ちなみに、義経が引き連れていた20名という人数は軍記物語『源平盛衰記』によるもので、『吾妻鏡』では義経一人だけとされており、その場合、義経は一の家来として有名な武蔵坊弁慶(むさしぼう べんけい)をはじめ、家来たちとまだ出会っていなかったか、あるいはついて来てくれなかったことになります。

※もしかしたら、ちゃんとついて来ていたけど、遠慮して(あるいは警戒されないよう)面会が許されるまで、どこかに控えていたのかも知れません。

こうして準備万端整った源氏の軍勢は、いよいよ平家との決戦に臨むのでした。

敗走する平家軍を追撃したい頼朝だが……

そんな治承四1180年10月20日、平家の陣中で異変が発生しました。

「ん、何だか騒がしいな……?」

混乱しているようにも見えますが、なにぶん闇夜でみだりに動くのは危険なので、様子を窺いながら夜明けを待ち、敵陣を探ってみると、もぬけの殻となっています。

「何か策があるようにも見えないが……」

実は昨夜、武田信義の軍勢が夜襲をかけようと平家軍の背後へ回り込もうとしていたところ、うっかり水鳥を驚かせてしまい、驚いた水鳥の群れが一斉に飛び立ちます。

「すわっ、敵襲だぁ!」

「わぁ、えらいこっちゃ」大混乱の平家軍。

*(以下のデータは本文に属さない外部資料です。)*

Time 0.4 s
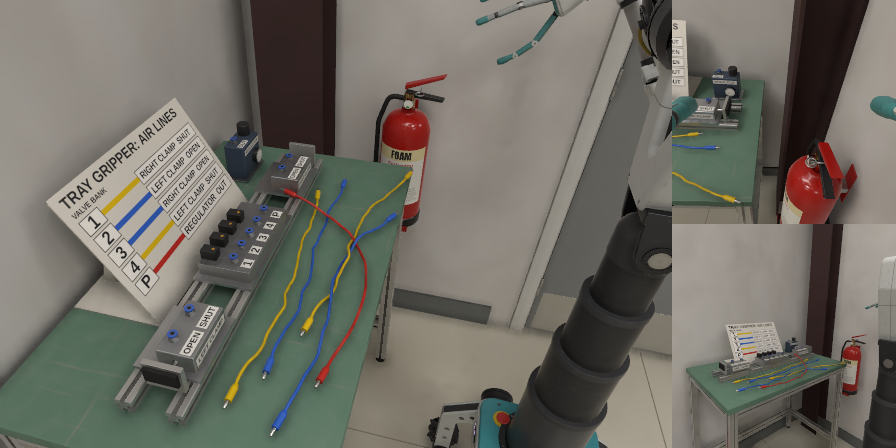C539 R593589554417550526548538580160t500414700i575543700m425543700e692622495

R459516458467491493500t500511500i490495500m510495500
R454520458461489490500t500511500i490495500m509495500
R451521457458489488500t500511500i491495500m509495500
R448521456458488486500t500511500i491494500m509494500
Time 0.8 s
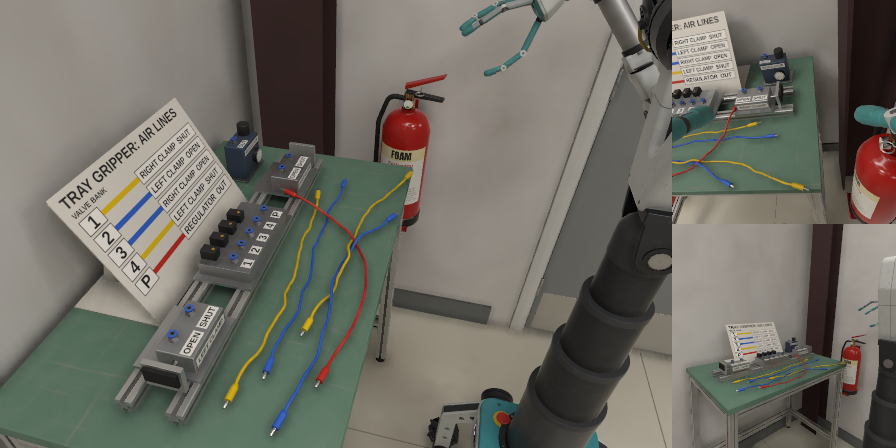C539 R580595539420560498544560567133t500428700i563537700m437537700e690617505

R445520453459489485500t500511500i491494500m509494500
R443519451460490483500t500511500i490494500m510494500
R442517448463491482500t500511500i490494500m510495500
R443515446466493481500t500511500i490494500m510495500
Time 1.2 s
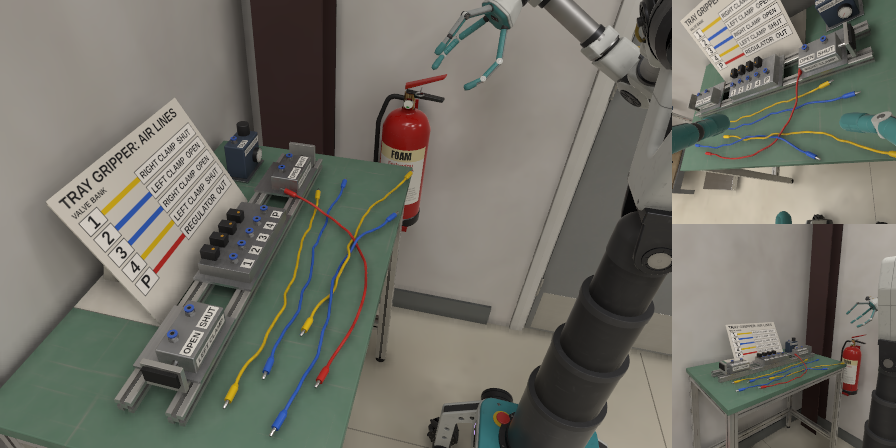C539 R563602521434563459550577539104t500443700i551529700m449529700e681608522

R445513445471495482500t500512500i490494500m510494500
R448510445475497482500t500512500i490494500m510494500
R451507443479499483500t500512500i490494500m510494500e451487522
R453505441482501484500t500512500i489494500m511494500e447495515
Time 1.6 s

『平家物語』より

慌てふためいた一部の者が逃げ出すと、かねて源氏の大軍に怯みがちだった平家の軍勢は、完全包囲されると思って我先に逃亡。一人の恐怖が十人に伝わり、それがまた百人に伝わり……そして誰もいなくなったのでした。

「ははは!水鳥の羽音に恐れをなして逃げ出しおったわ!」

永年の貴族暮らしですっかり腑抜けてしまった平家など、もはや恐れるには足りない……この大勝利に勢いを得た頼朝は、このまま東海道を驀進して、京都まで攻め上がろうとはしゃいでいます。

「ようし!このまま一気に上洛して、平家一門ことごとく……」

おぅ!……血気盛んな義時もワクワクしましたが、そんな若武者たちに、宿老らが「待った」をかけます。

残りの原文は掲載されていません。